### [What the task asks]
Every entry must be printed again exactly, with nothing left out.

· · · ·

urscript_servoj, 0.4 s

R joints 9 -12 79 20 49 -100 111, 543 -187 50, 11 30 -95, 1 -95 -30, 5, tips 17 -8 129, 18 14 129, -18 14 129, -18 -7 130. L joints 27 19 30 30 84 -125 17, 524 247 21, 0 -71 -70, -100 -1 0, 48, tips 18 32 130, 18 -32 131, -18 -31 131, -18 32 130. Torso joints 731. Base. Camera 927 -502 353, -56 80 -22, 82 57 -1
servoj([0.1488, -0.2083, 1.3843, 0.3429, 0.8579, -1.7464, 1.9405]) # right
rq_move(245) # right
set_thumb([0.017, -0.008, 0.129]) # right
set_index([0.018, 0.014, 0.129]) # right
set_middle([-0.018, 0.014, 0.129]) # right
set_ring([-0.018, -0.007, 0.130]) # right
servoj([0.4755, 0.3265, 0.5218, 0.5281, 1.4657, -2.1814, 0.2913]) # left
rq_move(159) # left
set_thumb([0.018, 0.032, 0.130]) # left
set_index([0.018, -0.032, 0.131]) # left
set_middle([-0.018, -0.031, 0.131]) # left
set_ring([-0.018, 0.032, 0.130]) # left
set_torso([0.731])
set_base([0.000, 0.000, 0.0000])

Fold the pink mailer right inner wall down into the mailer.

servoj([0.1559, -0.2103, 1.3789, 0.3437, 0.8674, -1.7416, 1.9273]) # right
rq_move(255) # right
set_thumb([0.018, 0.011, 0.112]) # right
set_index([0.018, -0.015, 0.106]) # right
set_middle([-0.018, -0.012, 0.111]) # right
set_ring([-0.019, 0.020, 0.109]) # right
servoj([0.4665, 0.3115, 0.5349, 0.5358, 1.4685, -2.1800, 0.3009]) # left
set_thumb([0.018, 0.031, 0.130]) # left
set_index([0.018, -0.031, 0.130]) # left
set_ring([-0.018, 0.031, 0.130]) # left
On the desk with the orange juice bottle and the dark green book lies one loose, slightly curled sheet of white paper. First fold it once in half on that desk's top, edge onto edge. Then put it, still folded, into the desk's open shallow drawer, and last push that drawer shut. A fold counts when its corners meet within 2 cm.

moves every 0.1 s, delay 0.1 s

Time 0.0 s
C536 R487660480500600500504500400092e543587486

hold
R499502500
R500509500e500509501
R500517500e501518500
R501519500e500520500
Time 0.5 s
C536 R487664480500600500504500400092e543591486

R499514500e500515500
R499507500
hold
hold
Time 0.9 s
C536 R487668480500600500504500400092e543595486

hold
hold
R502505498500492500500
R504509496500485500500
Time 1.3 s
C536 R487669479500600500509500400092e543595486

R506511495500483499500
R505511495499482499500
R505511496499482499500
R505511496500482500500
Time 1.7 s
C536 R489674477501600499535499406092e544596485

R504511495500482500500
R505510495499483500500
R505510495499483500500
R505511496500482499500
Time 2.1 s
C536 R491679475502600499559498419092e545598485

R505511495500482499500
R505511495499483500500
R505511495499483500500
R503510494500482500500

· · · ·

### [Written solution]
urscript_servoj, 0.4 s

R joints 9 -12 79 20 49 -100 111, 543 -187 50, 11 30 -95, 1 -95 -30, 5, tips 17 -8 129, 18 14 129, -18 14 129, -18 -7 130. L joints 27 19 30 30 84 -125 17, 524 247 21, 0 -71 -70, -100 -1 0, 48, tips 18 32 130, 18 -32 131, -18 -31 131, -18 32 130. Torso joints 731. Base. Camera 927 -502 353, -56 80 -22, 82 57 -1
servoj([0.1488, -0.2083, 1.3843, 0.3429, 0.8579, -1.7464, 1.9405]) # right
rq_move(245) # right
set_thumb([0.017, -0.008, 0.129]) # right
set_index([0.018, 0.014, 0.129]) # right
set_middle([-0.018, 0.014, 0.129]) # right
set_ring([-0.018, -0.007, 0.130]) # right
servoj([0.4755, 0.3265, 0.5218, 0.5281, 1.4657, -2.1814, 0.2913]) # left
rq_move(159) # left
set_thumb([0.018, 0.032, 0.130]) # left
set_index([0.018, -0.032, 0.131]) # left
set_middle([-0.018, -0.031, 0.131]) # left
set_ring([-0.018, 0.032, 0.130]) # left
set_torso([0.731])
set_base([0.000, 0.000, 0.0000])

Fold the pink mailer right inner wall down into the mailer.

servoj([0.1559, -0.2103, 1.3789, 0.3437, 0.8674, -1.7416, 1.9273]) # right
rq_move(255) # right
set_thumb([0.018, 0.011, 0.112]) # right
set_index([0.018, -0.015, 0.106]) # right
set_middle([-0.018, -0.012, 0.111]) # right
set_ring([-0.019, 0.020, 0.109]) # right
servoj([0.4665, 0.3115, 0.5349, 0.5358, 1.4685, -2.1800, 0.3009]) # left
set_thumb([0.018, 0.031, 0.130]) # left
set_index([0.018, -0.031, 0.130]) # left
set_ring([-0.018, 0.031, 0.130]) # left
On the desk with the orange juice bottle and the dark green book lies one loose, slightly curled sheet of white paper. First fold it once in half on that desk's top, edge onto edge. Then put it, still folded, into the desk's open shallow drawer, and last push that drawer shut. A fold counts when its corners meet within 2 cm.

moves every 0.1 s, delay 0.1 s

Time 0.0 s
C536 R487660480500600500504500400092e543587486

hold
R499502500
R500509500e500509501
R500517500e501518500
R501519500e500520500
Time 0.5 s
C536 R487664480500600500504500400092e543591486

R499514500e500515500
R499507500
hold
hold
Time 0.9 s
C536 R487668480500600500504500400092e543595486

hold
hold
R502505498500492500500
R504509496500485500500
Time 1.3 s
C536 R487669479500600500509500400092e543595486

R506511495500483499500
R505511495499482499500
R505511496499482499500
R505511496500482500500
Time 1.7 s
C536 R489674477501600499535499406092e544596485

R504511495500482500500
R505510495499483500500
R505510495499483500500
R505511496500482499500
Time 2.1 s
C536 R491679475502600499559498419092e545598485

R505511495500482499500
R505511495499483500500
R505511495499483500500
R503510494500482500500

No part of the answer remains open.